2025 Medicare Physician Fee Schedule expands access to social care
In November, the Centers for Medicare & Medicaid Services (CMS) released the final rule for Medicare Part B policy, under the Physician Fee Schedule (PFS) which will go into effect on January 1, 2025.
The final rule furthers the Biden Administration’s commitment to expanding access to behavioral health services, care coordination, and wrap-around supports for Medicare beneficiaries and those involved in their care, and reflects CMS’s overall dedication to gathering information on and testing new methods to address social determinants of health (SDoH):
“We are interested in better addressing the social needs of beneficiaries and requesting information on the codes we created and finalized beginning in CY 2024 to fully encompass what interested parties and commenters believe should be included in the coding and payment we recently established.”
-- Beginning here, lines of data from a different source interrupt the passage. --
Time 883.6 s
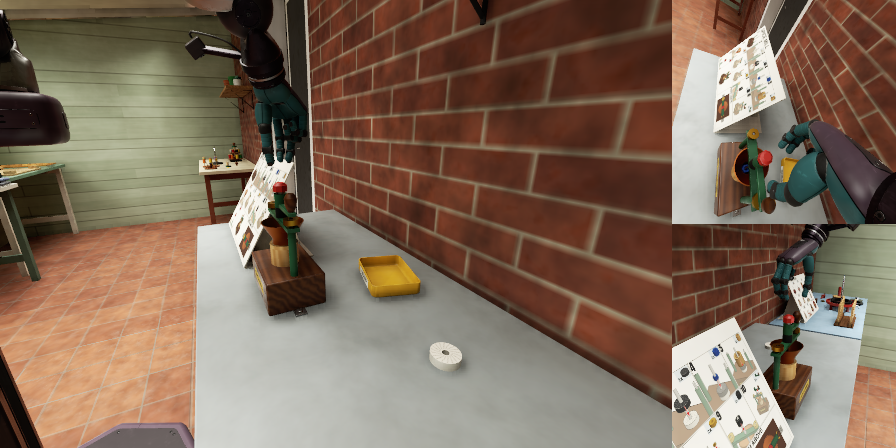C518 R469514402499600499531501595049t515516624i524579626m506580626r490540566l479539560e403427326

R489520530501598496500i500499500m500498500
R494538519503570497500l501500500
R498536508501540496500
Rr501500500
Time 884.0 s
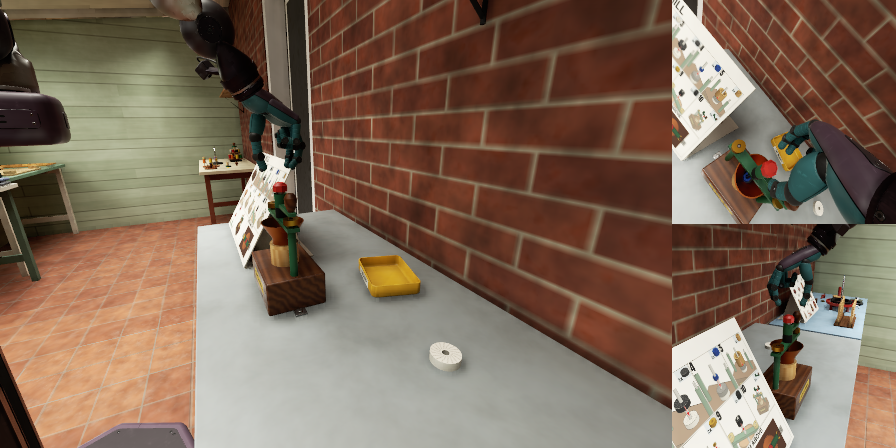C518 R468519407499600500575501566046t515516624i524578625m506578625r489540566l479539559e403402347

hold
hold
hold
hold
- 2025 Physician Fee Schedule, p. 338
Many of the changes listed in the 2025 Physician Fee Schedule make progress toward CHaSCI’S mission of expanding access to high-quality social care.
Some additional changes made by CMS include:
“We believe that proposing payment for these interprofessional consultations performed via communications technology… is consistent with our ongoing efforts to appropriately recognize and reflect behavioral health care within the PFS.”
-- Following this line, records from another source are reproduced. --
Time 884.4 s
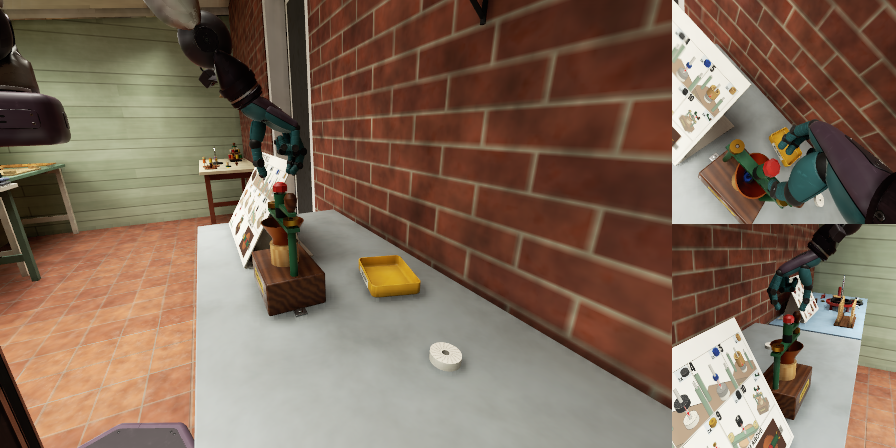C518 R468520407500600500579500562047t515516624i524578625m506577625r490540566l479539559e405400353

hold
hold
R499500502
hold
- 2025 Physician Fee Schedule, p. 603
Establish new payment for interprofessional consultation services provided by and received by behavioral health professionals including clinical social workers. This is noteworthy because medical providers have been able to receive Medicare reimbursement for their time spent consulting with other medical providers since 2019, so this expansion helps move Medicare toward parity. You can read more here.
Establish new payment mechanisms for safety planning interventions (SPI) when people at risk of a suicidal or substance use-related crisis, and for a specific bundle of post-discharge follow-up contact interventions (FCI) after a crisis-related ED visit or inpatient stay. You can read more here.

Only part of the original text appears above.